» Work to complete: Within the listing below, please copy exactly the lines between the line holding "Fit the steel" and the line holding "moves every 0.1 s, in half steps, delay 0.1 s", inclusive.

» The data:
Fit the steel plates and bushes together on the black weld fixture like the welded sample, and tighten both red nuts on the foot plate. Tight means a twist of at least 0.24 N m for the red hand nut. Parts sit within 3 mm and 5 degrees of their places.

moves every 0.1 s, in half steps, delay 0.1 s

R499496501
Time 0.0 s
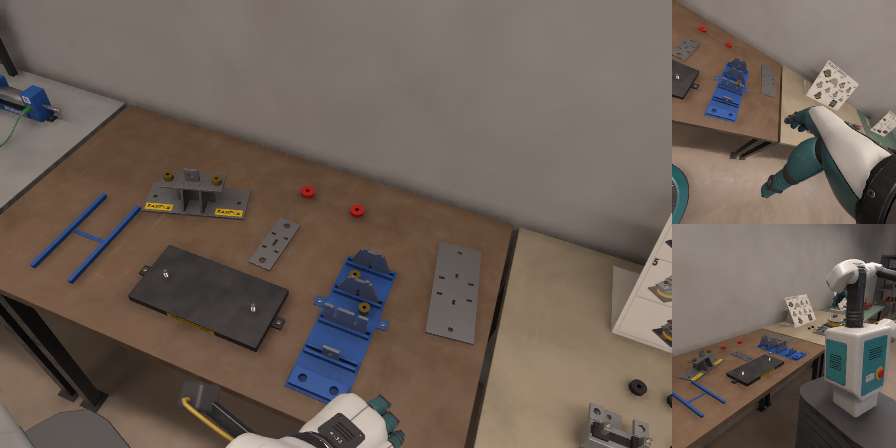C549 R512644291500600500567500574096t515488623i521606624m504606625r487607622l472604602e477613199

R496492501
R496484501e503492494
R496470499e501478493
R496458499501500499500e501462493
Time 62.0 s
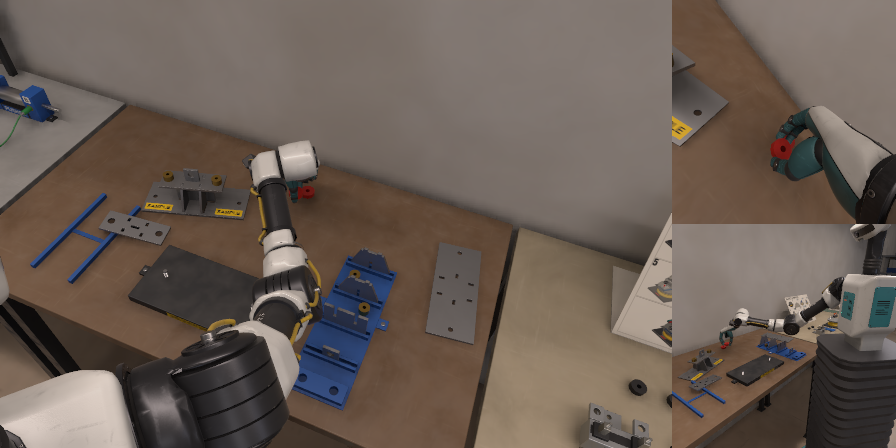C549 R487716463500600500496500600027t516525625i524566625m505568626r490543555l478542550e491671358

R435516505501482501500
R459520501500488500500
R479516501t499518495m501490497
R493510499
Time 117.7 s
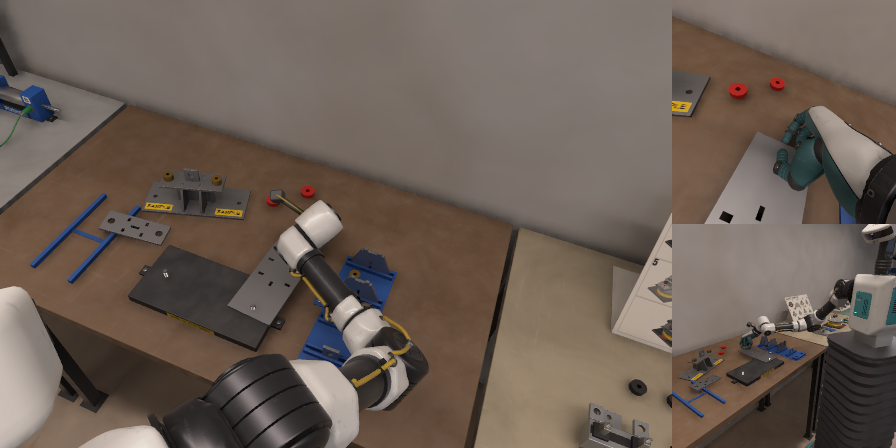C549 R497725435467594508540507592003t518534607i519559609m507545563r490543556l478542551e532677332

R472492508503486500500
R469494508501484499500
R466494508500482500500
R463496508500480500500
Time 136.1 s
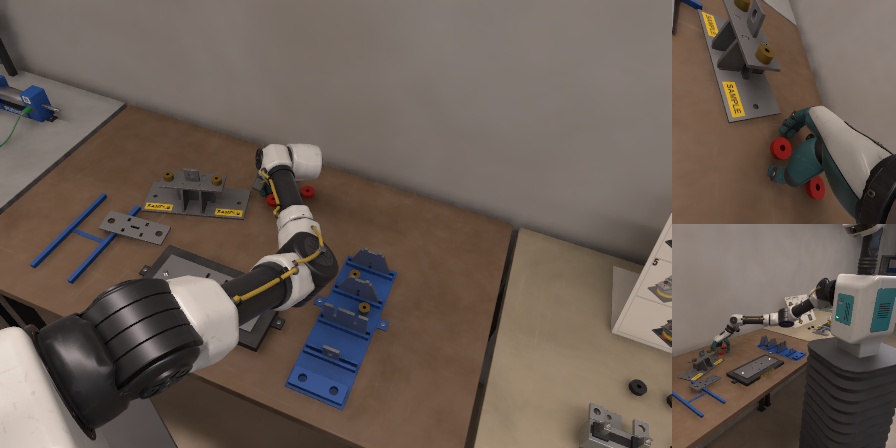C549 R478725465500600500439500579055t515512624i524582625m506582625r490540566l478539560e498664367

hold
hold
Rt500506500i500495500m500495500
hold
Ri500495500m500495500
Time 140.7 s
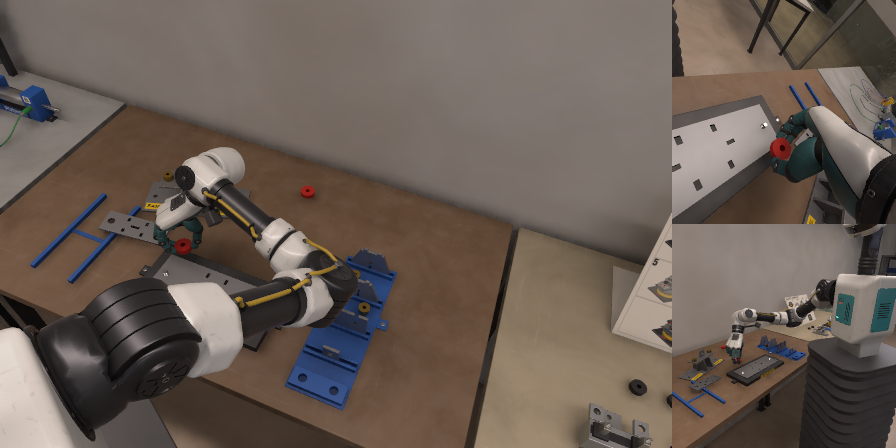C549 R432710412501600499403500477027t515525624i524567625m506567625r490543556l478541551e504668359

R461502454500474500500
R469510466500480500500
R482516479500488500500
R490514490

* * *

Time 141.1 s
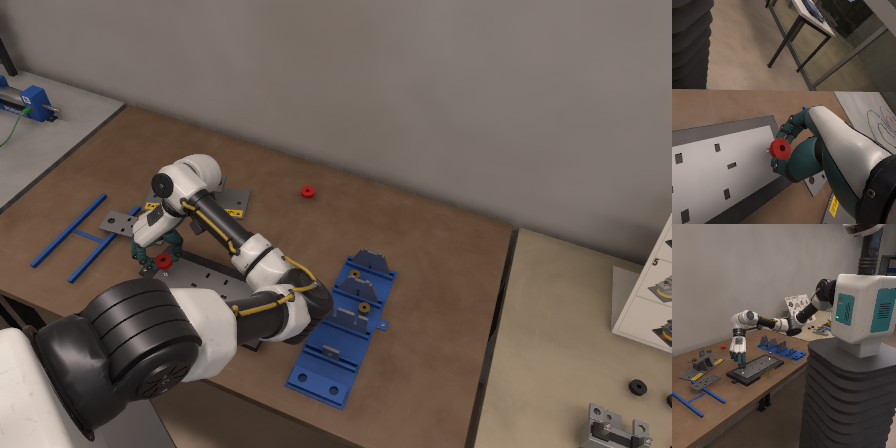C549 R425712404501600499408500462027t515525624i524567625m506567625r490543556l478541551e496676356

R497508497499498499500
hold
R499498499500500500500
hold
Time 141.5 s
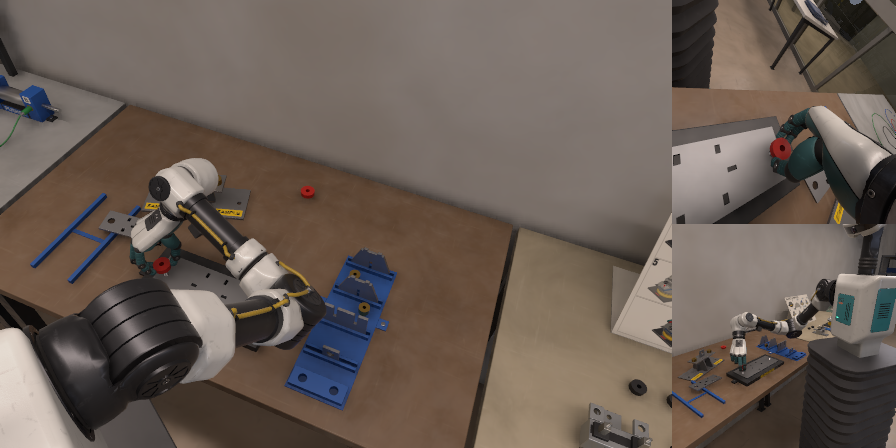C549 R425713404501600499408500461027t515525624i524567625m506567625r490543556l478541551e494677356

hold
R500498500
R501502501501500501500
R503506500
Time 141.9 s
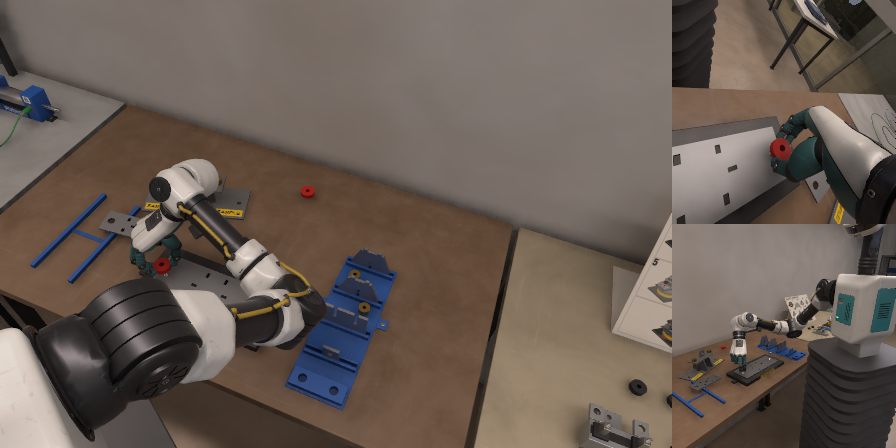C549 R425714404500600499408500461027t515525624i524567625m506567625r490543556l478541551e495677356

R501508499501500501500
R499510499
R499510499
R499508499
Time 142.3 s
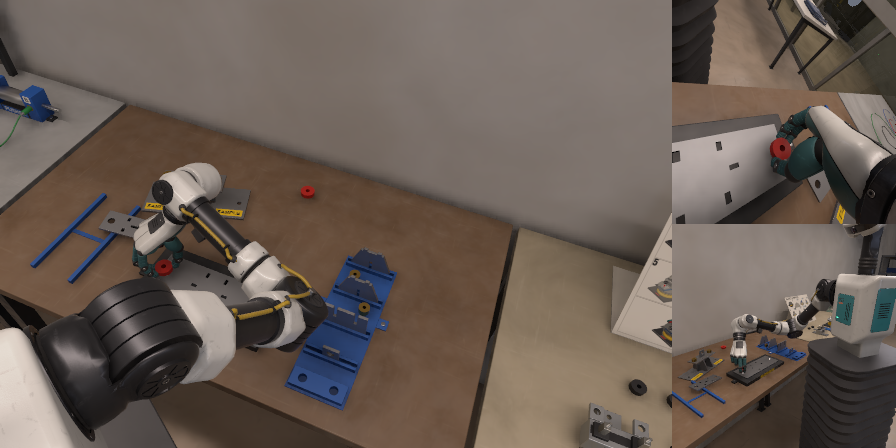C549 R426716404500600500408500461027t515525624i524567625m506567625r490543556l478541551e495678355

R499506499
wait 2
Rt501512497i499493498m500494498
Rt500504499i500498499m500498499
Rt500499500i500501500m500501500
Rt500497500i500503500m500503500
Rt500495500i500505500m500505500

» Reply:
Fit the steel plates and bushes together on the black weld fixture like the welded sample, and tighten both red nuts on the foot plate. Tight means a twist of at least 0.24 N m for the red hand nut. Parts sit within 3 mm and 5 degrees of their places.

moves every 0.1 s, in half steps, delay 0.1 s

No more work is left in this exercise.